Para o empresário João Guariglia, diretor-presidente da Rota Confecções, que produz
uniformes, o mais fácil seria desonerar a compra de bens de capital. Guariglia conta que, por
causa da desvalorização do câmbio, teve que cancelar pedidos de compra de máquinas
importadas que estava encomendando para modernizar a produção na fábrica da empresa em
Sorocaba. "A redução dos juros no BNDES ajuda, mas não compensa o quanto subiu o dólar. Se
o governo der o estímulo, volto a fazer as encomendas."
São investimentos na qualidade e na produtividade que têm permitido que a empresa mantenha
a expectativa de aumento de 15% do faturamento em 2012. Como a Rota conta com folha de
pagamentos enxuta - são 85 funcionários na linha de produção - a desoneração concedida pelo
governo foi de pouca ajuda.
Por outro lado, o empresário começou a sentir os efeitos da redução de juros cobrados pelos
bancos. No fim de maio, conseguiu negociar taxa de 1,2% ao mês para o desconto de duplicatas.
Até então, pagava entre 1,8% e 2% ao mês.
Para a Alpargatas São Paulo, o efeito também não foi significativo. "Há, claro, uma melhoria,
mas é um benefício modesto para uma empresa do tamanho da Alpargatas. Não é algo que nos
dê um diferencial competitivo", afirma o diretor jurídico da companhia, Adalberto Granjo. A
3. Alpargatas também tem fábricas na Argentina, mas abastece o mercado brasileiro apenas por
meio de suas unidades brasileiras, segundo o diretor.

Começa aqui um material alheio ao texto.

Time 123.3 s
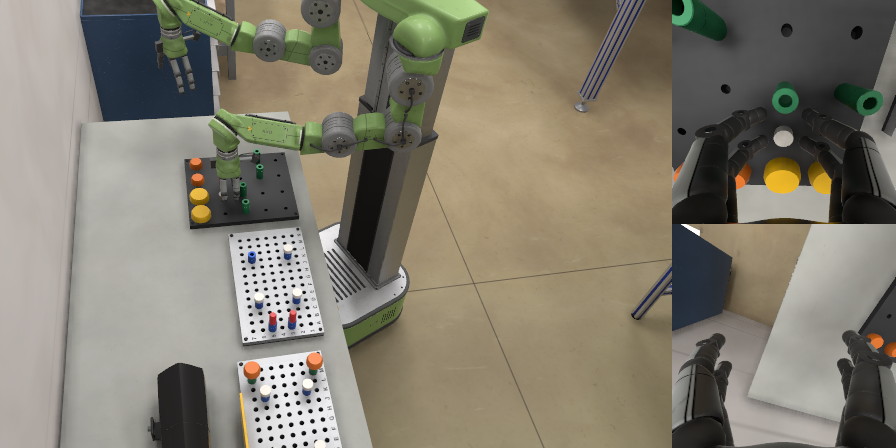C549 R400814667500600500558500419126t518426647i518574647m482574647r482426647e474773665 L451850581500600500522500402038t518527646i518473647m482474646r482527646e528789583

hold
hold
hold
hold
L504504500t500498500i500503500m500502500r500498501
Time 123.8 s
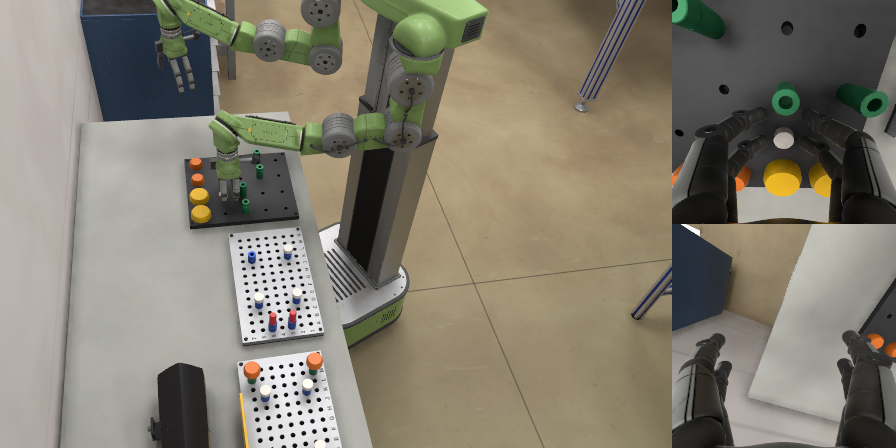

Com marcas fortes no portfólio, como a Havaianas, a empresa considera que ações para
fortalecer a posição do país e incentivos à inovação seriam alavancas mais sólidas para os
negócios. Como exemplo, cita a isenção de remessas para pagamento de despesas com
propaganda e marketing fora do Brasil e uma agenda do governo para otimizar o cenário
tributário para investimento em inovação.
A Dudalina, empresa de confecção de camisas que estima faturar R$ 380 milhões neste ano, não
sentiu grandes diferenças, em termos financeiros, por causa da troca da base de tributação.
Sônia Hess, presidente da empresa, afirma que o principal benefício percebido com a
desoneração da contribuição previdenciária foi o aumento da confiança.
"A medida nos deu uma coragem extra e permitiu prestar menos atenção no quintal chinês." Por
isso, a empresa está investindo na ampliação da capacidade e contratou 300 novos funcionários
desde o início deste ano, somando hoje uma força de trabalho que se aproxima de 2.000
pessoas.
"O efeito psicológico é muito importante", concorda Roberto Chadad, presidente da Associação
Brasileira de Vestuário (Abravest). De acordo com Sondagem da Indústria, da Fundação Getulio
Vargas (FGV), desde agosto, quando o Plano Brasil Maior foi anunciado, a confiança da
indústria de vestuário e calçados aumentou dez pontos e superou a média histórica para o
segmento, de 106,1 pontos.
No mesmo período, a produção prevista, sempre considerando os três meses subsequentes ao
levantamento, avançou 17 pontos. Na pesquisa feita de maio, nenhum dos entrevistados
respondeu que a situação deve piorar nos próximos seis meses para o setor.